Sebro and associates (12) found that in areas of ‘high endemic granulomatous disease’ the PET/CT threshold max SUV of 2.5 retains a high sensitivity (95.1%) and positive predictive value (90.6%) for differentiating benign from malignant pulmonary lesions; however, the specificity (45.5) and negative predictive value (62.5) decrease due to increased false positives. The study also found that the presence of emphysema and absence of evidence of granulomatous disease increases the probability that a SPN is malignant; however, they did not find the findings statistically significant.

A recent meta-analysis (13) concluded that DPT FDG-PET had similar sensitivity and specificity to SPT FDG-PET in the diagnosis of SPNs.
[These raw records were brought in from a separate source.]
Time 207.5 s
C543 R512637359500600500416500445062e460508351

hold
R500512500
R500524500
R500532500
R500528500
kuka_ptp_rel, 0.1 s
The authors conclude that the additional value of DPT FDG-PET is questionable, primarily because of the significant overlap of benign and malignant nodules FDG-PET characteristics and lack of consensus criteria for quantitative thresholds to define nodules as malignant.
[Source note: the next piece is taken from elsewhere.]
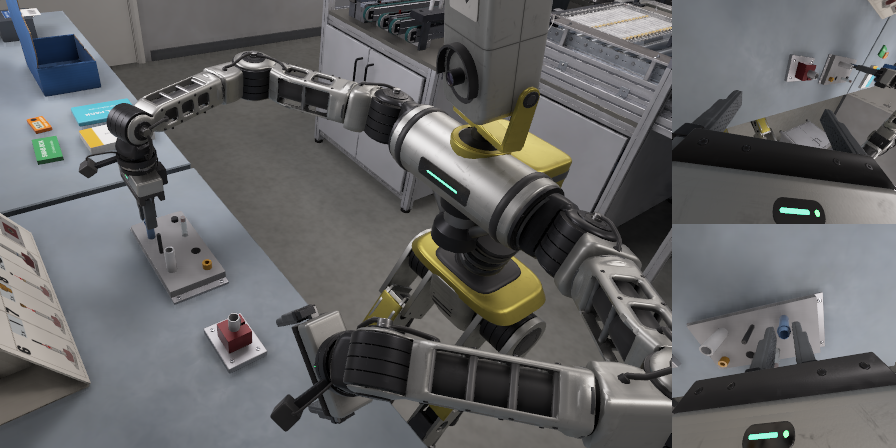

A further meta-analysis (14) did not support the routine use of DPT imaging with 18F-FDG PET in the differential diagnosis of SPNs, but added that the technique might provide additional information in selected cases with equivocal results from initial scanning. The authors added that further prospective research is required might better define the potential benefits of DTP 18F-FDG PET imaging.
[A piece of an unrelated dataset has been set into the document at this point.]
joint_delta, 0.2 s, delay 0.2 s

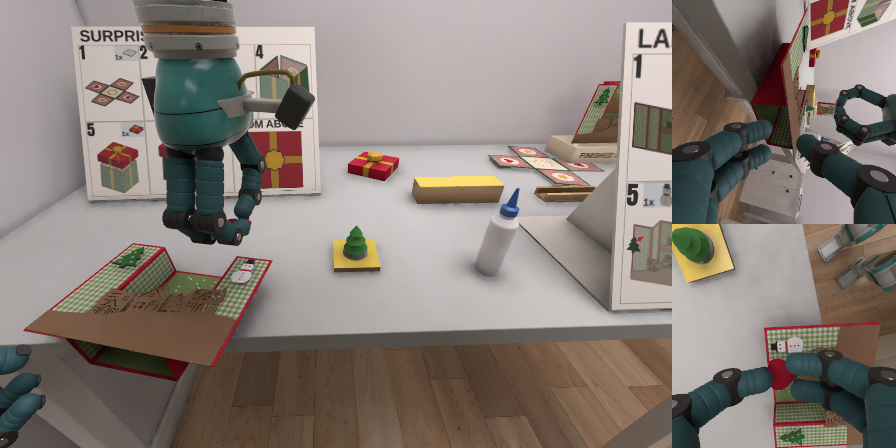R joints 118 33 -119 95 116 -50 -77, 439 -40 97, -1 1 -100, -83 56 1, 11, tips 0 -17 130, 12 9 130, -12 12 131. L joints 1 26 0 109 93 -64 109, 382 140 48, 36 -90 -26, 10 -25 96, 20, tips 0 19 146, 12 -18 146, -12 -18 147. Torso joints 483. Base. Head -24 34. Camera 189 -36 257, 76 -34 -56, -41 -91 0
A meta-analysis by Zhang and associates (15) showed similar accuracy of DTP 18F-FDG PET/CT and STP 18F-FDG PET/CT has similar accuracy in the differential diagnosis of SPNs. However, DTP 18F-FDG PET/CT appeared to be more specific than STP 18F-FDG PET/CT.

The data so far available suggests DTP FDG PET imaging, is a useful technique in evaluating SPN with an initial SUV (max) <2.5. However, prolonging second image acquisition from 120 to 180 min does not appear to improve the accuracy of this technique. Comparable accuracies occur with early and delayed SUV max. However, DTP SUV max is most sensitive, whereas STP SUV max is more specific. DTP FDG PET imaging has the potential for improving accuracy in the evaluation of SPNs with only borderline levels of increased metabolic activity. However, the maximal FDG uptake in lung cancer occurs around 5 hours, improving the accuracy of DTP FDG PET imaging by a further delay in the second image acquisition in this subgroup with equivocal FDG uptake. DTP FDG PET is not useful in differentiating benign and malignant SPNs with an initial mean SUV ≤2.5 in parts of the world where granulomatous disease is prevalent. Prolonged imaging on PET scanners is expensive particularly where availability if these scanners is limited. Further prospective research is required to define the potential benefits of DTP 18F-FDG PET imaging, before recommending routine use of the technique.

Acknowledgements

Disclosure: The author declares no conflict of interest.